Выбрать главу
Тут приходят князья новгородские, Воевода Николай Зиновьевич, Старшина Фома Родионович, Ко тому Васильюшку Буслаеву, Пали ко Василью в резвы ноги, Просят Василья во гостебьице, Сами говорят таковы слова: «Ай же ты, Васильюшка Буслаевич! Прикажи убрать тела убитые, Предать их матери сырок земле; Во той ли во реченьке Волхове На целую на версту на мерную Вода с кровью смесилася: Без числа пластина принарублена». Тут-то Васильюшка Буслаевич Приказал убрать тела убитые, Не пошел к ним в гостебьице: Знал он за собой замашку великую. А пошел в свои палаты белокаменны Ко своей госудырыне ко макушке Со своею дружиною со хороброю. И жил Васильюшка во праздности, Излечил дружинушку хоробрую От тех от ран от кровавыих И привел дружину в прежнее здравие.

ВАСИЛИЙ БУСЛАЕВ МОЛИТЬСЯ ЕЗДИЛ[109]

Под славным великим Новым-городом, По славному озеру по Ильменю Плавает-поплавает сер селезень, Как бы ярой гоголь поныривает, — А плавает-поплавает червлен корабль Молода Василья со его дружиною хороброю, Тридцать удалых молодцев: Костя Никитин корму держит, Маленький Потаня на носу стоит, А Василий по кораблю похаживает, Таковы слова поговаривает: «Свет моя дружина хоробрая, Тридцать удалых добрых молодцев] Ставьте корабль поперек Ильменя, Приставайте, молодцы, ко Нову-городу!» А и тычками к берегу притыкалися, Сходни бросали на крутой бережок.
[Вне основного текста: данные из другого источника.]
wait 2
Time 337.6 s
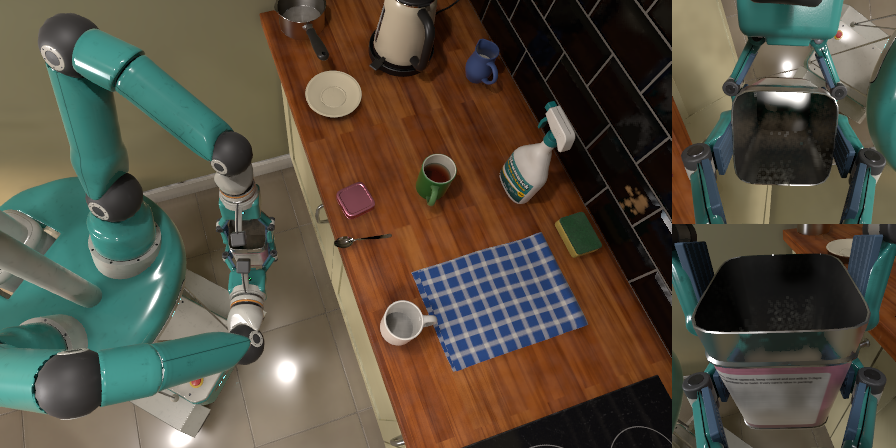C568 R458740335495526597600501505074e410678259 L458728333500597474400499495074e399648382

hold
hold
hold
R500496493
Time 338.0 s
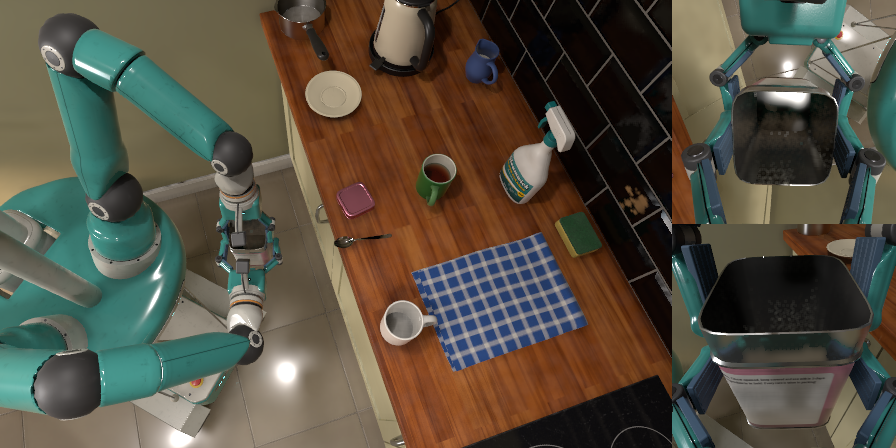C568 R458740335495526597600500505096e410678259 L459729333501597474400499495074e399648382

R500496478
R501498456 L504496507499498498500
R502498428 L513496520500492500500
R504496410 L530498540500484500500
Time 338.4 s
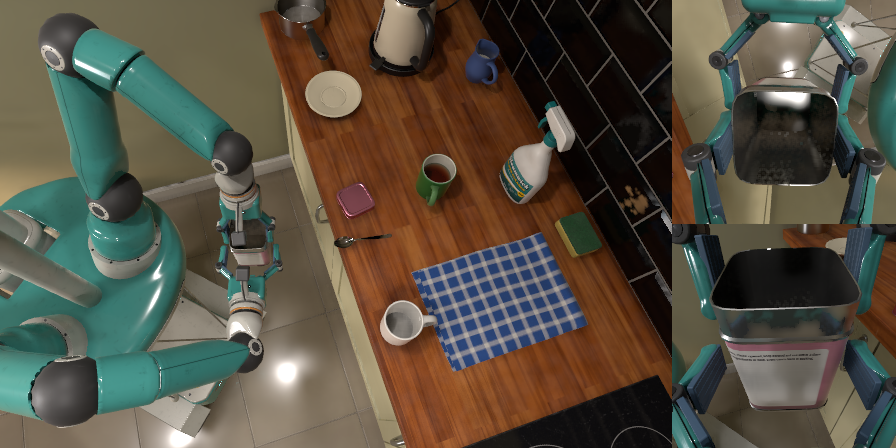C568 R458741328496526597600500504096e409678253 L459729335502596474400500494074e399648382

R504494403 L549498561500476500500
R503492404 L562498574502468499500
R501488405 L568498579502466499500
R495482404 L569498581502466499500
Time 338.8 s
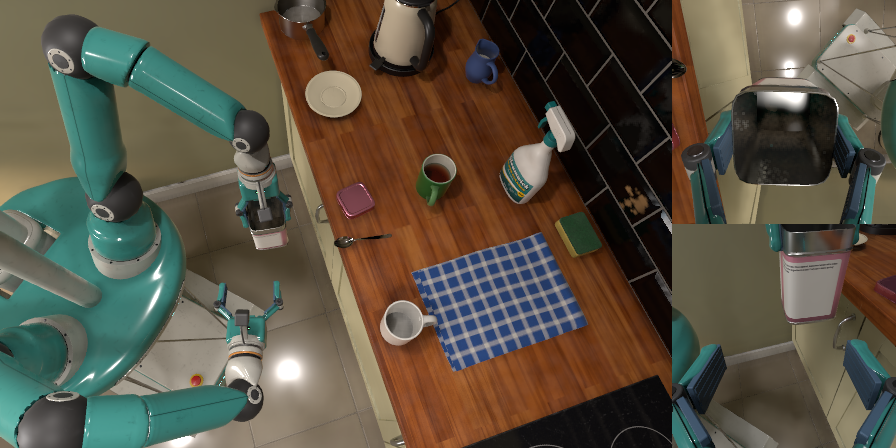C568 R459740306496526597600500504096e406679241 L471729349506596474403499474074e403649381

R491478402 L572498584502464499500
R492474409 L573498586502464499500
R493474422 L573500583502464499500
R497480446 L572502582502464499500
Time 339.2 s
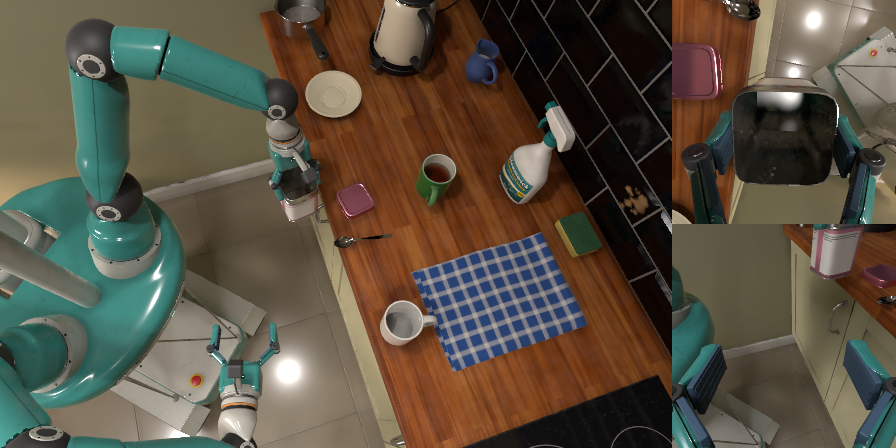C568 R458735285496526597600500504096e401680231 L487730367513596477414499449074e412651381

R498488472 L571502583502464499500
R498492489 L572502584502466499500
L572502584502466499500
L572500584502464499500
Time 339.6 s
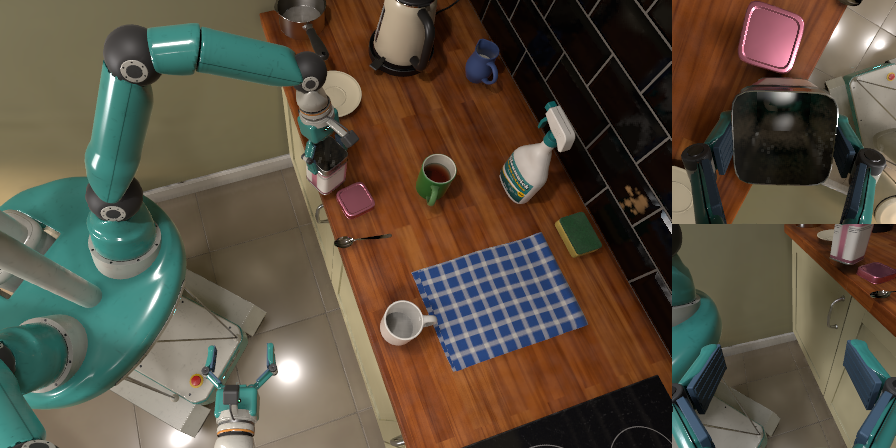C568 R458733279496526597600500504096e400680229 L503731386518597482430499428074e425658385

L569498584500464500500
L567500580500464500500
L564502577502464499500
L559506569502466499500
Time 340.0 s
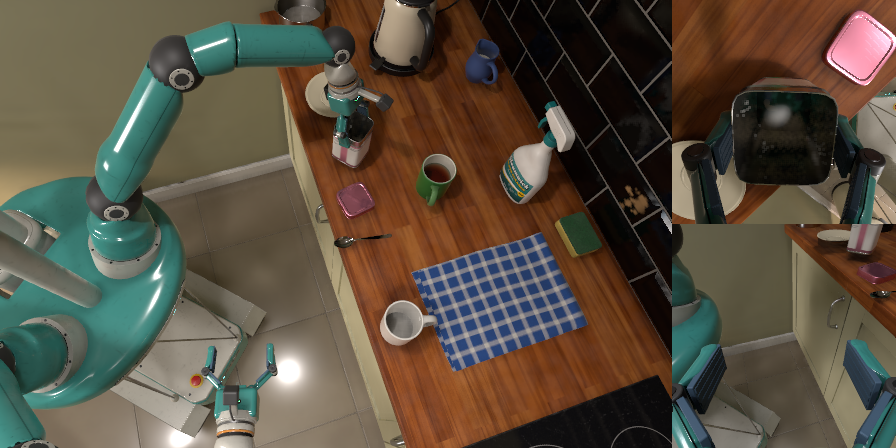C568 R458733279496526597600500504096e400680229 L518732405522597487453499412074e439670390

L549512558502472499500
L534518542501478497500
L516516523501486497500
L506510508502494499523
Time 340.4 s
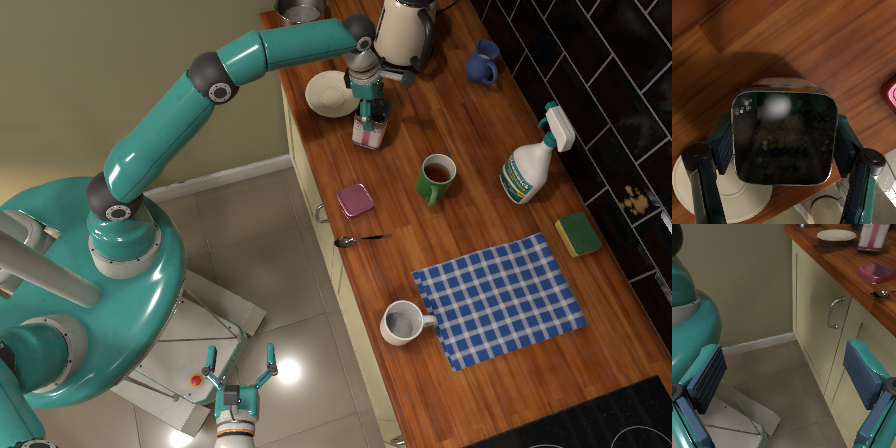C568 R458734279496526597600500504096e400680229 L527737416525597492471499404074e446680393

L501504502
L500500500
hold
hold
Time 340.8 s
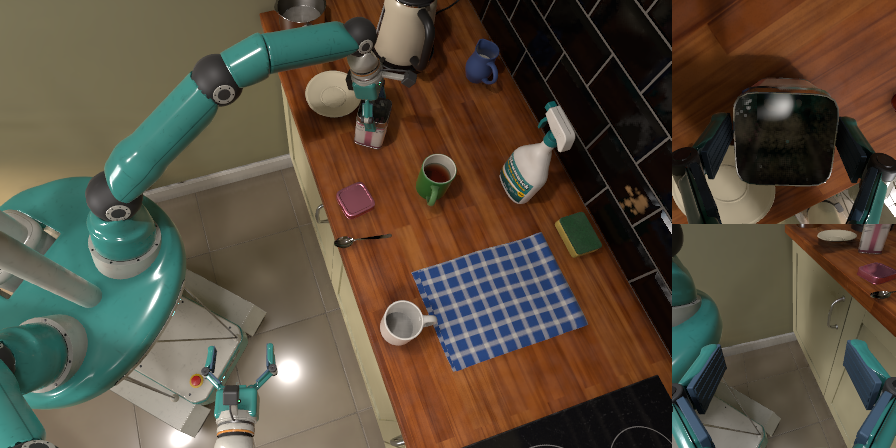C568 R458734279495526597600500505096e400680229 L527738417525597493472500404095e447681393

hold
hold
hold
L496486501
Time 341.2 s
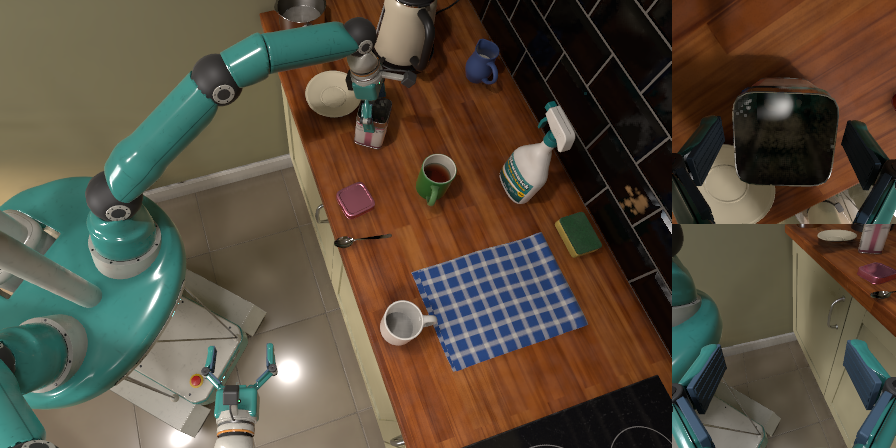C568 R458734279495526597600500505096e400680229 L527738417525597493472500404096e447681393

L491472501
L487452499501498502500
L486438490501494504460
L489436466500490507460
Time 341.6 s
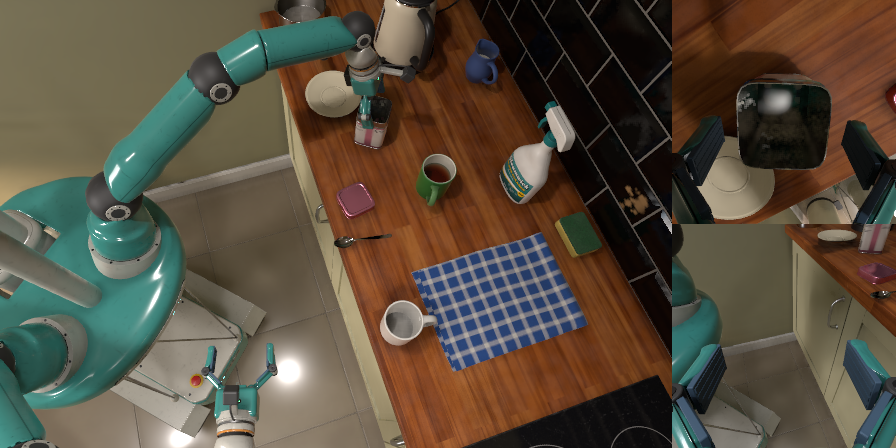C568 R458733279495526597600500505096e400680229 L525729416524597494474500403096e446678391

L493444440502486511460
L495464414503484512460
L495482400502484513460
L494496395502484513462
Подходил тут Василий Ко своему он двору дворянскому, И за ним идет дружинушка хоробрая, Только караулы оставили. Приходит Василий Буслаевич Ко своему двору дворянскому, Ко своей сударыне-матушке, Матерой вдове Амелфе Тимофеевне. Как вьюн, около нее убивается, Просит благословение великое: «А свет ты моя сударыня-матушка, Матера вдова Амелфа Тимофеевна! Дай мне благословение великое — Идти мне, Василью, в Еруса́лим-град Со своею дружиною хороброю, Мне-ка господу помолитися, Ко святой святыне приложитися, Во Ердане-реке искупатися». Что взговорит матера Амелфа Тимофеевна. «Гой еси ты, мое чадо милое, Молодой Василий Буслаевич! Коли ты пойдешь на добрые дела, Тебе дам благословение великое; Коли ты, дитя, на разбой пойдешь, И не дам благословения великого, А и не носи Василья сыра земля!» Камень от огня разгорается, А булат от жару растопляется, — Материно сердце распущается, И дает она много свинцу, пороху, И дает Василью запасы хлебные, И дает оружие долгомерное: «Побереги ты, Василий, буйну голову свою!»
Скоро молодцы собираются И с матерой вдовой прощаются. Походили они на червлен корабль, Подымали тонки парусы полотняные, Побежали по озеру Ильменю. Бегут они уже сутки-дру́гие, А бегут уже неделю-дру́гую, Встречу им гости-корабельщики: «Здравствуй, Василий Буслаевич! Куда, молодец, поизволил погулять?» Отвечает Василий Буслаевич: «Гой еси вы, гости-корабельщики! А мое-то ведь гулянье неохотное: Смолоду бито, много граблено, Под старость надо душа спасти. А скажите вы, молодцы, мне прямого пути Ко святому граду Еруса́лиму». Отвечают ему гости-корабельщики: «А и гой еси, Василий Буслаевич! Прямым путем в Еруса́лим-град Бежать семь недель, А окольной дорогой — полтора года: На славном море Каспийскоем, На том острову на Куминскоем Стоит застава крепкая, Стоят атаманы казачие, Не много не мало их — три тысячи; Грабят бусы-галеры, Разбивают червлены корабли». Говорит тут Василий Буслаевич: «А не верую я, Васенька, ни в сон, ни в чох, А и верую в свой червленый вяз. А бегите-ка, ребята, вы прямым путем!»
вернуться

109

62. Василий Буслаев молиться ездил. Кирша Данилов, № 19.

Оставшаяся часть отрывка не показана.